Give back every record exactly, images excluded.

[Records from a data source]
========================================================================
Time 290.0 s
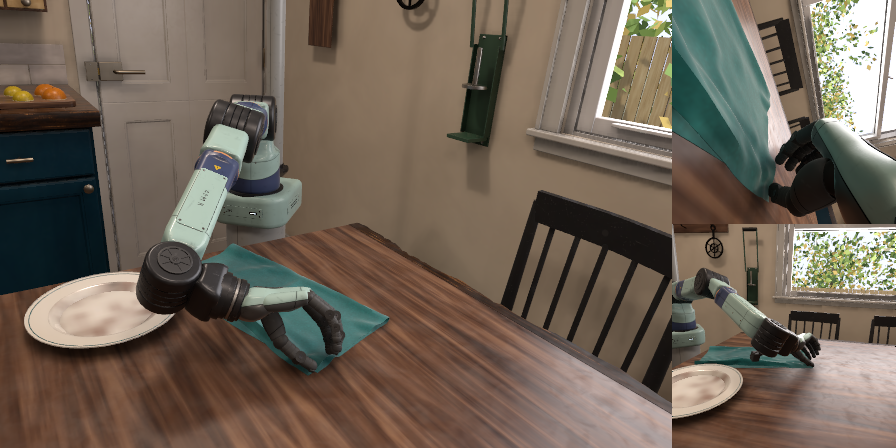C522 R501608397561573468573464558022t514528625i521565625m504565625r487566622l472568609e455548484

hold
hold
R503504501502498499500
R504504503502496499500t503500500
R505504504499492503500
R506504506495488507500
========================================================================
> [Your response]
Time 290.0 s
C522 R501608397561573468573464558022t514528625i521565625m504565625r487566622l472568609e455548484

hold
hold
R503504501502498499500
R504504503502496499500t503500500
R505504504499492503500
R506504506495488507500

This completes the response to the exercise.